We take the following python script example, in order to run a Python script on the Hábrók cluster:

python_example.py

#!/bin/env python
import math #In order to use the square root function, Pythons math module is imported.
 
x = 2*3*7
print ("The answer of 2*3*7 = %d" % (x))
x = math.sqrt(1764)
print ("Also the square root of 1764 = %d" % (x))

And we save the file as python_example.py. Next, create a new text file that reserves resources, loads the Python module and runs the Python script. In this case the text file is called python_batch.sh.

python_batch.sh

#!/bin/bash
#SBATCH --time=00:01:00
#SBATCH --nodes=1
#SBATCH --ntasks=1
#SBATCH --job-name=python_example
#SBATCH --mem=800
 
module purge
module load Python/3.13.5-GCCcore-14.3.0
source $HOME/venvs/my_env/bin/activate
 
python python_example.py

Now the job is ready to be submitted to the SLURM scheduler, the following command in the terminal will do this:

sbatch python_batch.sh

An output file is created, it should contain:

The answer of 2*3*7 = 42
Also the square root of 1764 = 42

In this example we use Python's multiprocessing library to run a simple calculation in parallel across 10 CPUs. Each CPU processes one value from an array, demonstrating how to split work across multiple cores within a single node.

Requesting resources in a batch script is done as follows:

#!/bin/bash
#SBATCH --time=00:10:00
#SBATCH --nodes=1
#SBATCH --ntasks=10
#SBATCH --job-name=python_cpu
#SBATCH --mem=8000
 
module purge
module load Python/3.13.5-GCCcore-14.3.0
source $HOME/venvs/my_env/bin/activate
 
python python_cpu.py

In the Python script we create a pool of 10 threads (each for one CPU):

#!/usr/bin/env python
 
import multiprocessing 
import os # For reading the number of CPUs requested. 
import time # For clocking the calculation. 
 
def double(data):
    return data * 2
 
if __name__ == '__main__':
    begin = time.time()
    inputs = list(range(10)) # Makes an array from 0 to 10
    poolSize = int(os.environ['SLURM_JOB_CPUS_PER_NODE']) # Number of CPUs requested.
    pool = multiprocessing.Pool(processes=poolSize,)
    poolResults = pool.map(double, inputs) # Do the calculation.
    pool.close() # Stop pool accordingly.
    pool.join()  # Wrap up data from the workers in the pool.
    print ('Pool output:', poolResults) # Results.
    elapsedTime = time.time() - begin
    print ('Time elapsed for ' , poolSize, ' workers: ', elapsedTime, ' seconds')

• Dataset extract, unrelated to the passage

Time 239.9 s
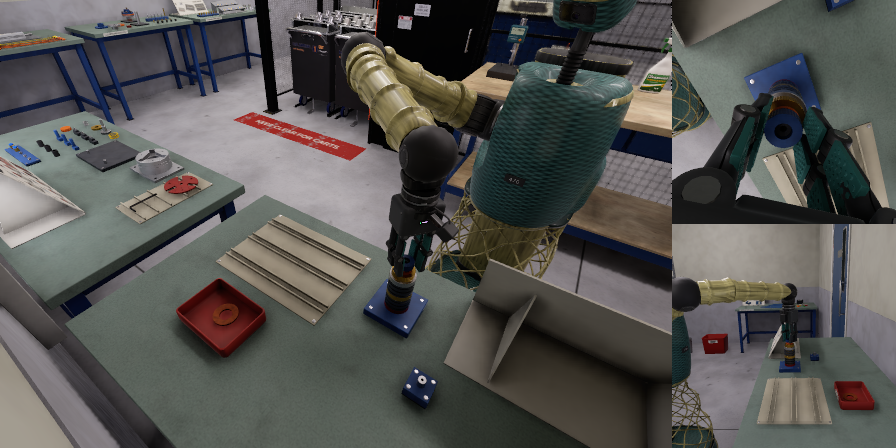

After the execution of this job, an output file is created in which the array with the new values is printed. Also the time elapsed for this job is printed. Note that for this case it is possible to request fewer CPUs, then each will compute more than one value in this array. However, it would not make sense to request more CPUs, because there are not as many values to compute in the array (10) as there are CPUs (>10); this means some CPUs will then be left unused.

GPUs are mainly used parallel computation since they have thousands of smaller cores that can perform many operations simultaneously, compared to the tens of powerful cores in a CPU. This makes them extremely efficient for workloads that can be broken down into many independent operations running at the same time.

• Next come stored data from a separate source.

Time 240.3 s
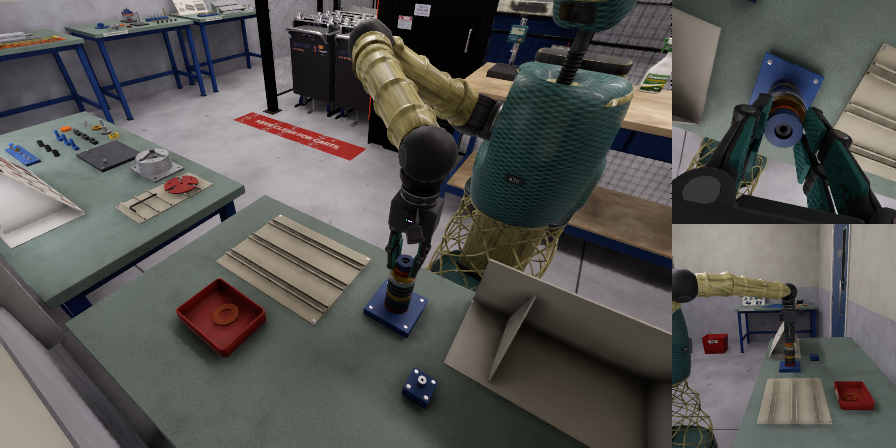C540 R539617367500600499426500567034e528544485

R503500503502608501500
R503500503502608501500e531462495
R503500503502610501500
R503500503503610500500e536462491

Tasks that benefit greatly from GPU acceleration include training and running neural networks, large-scale numerical computations, and image and signal processing. On the other hand, code that is largely sequential, has a lot of conditional branching, or works with small datasets may actually run slower on a GPU than a CPU, due to the overhead of moving data between CPU and GPU memory. On other words, make sure you use the right approach for your setup.

CUDA is NVIDIA's parallel computing platform that allows programs to run on the GPU. Most Python libraries with GPU support (like PyTorch and TensorFlow) are built on top of CUDA. In order to make use of it, you need to load a compatible CUDA module alongside your Python library, as the library needs it to communicate with the GPU hardware.

As an example, PyTorch is available as an optimised module on Hábrók with CUDA support built in. To see which versions are available:

module avail PyTorch

Load a CUDA-enabled version, for example:

module purge
module load Python/3.13.5-GCCcore-14.3.0
module load PyTorch/2.1.2-foss-2023a-CUDA-12.1.1

Before submitting a job, it is worth verifying that PyTorch can see the GPU. You can do this in an interactive session on a GPU node:

python3 -c "import torch; print(torch.cuda.is_available()); print(torch.cuda.get_device_name(0))"

This should print True followed by the name of the GPU. If it prints False, the most likely reason is that you are on a login or interactive node, which do not have GPUs. To test your code on a GPU you need to either submit a job to the GPU partition or start an interactive session on a GPU node (see the Login nodes page for details on the different node types available). Furthermore, see the Running jobs on GPUs page for details on requesting GPU resources and note that GPU jobs require additional SBATCH parameters compared to CPU jobs, in particular –partition=gpu and –gres=gpu:1.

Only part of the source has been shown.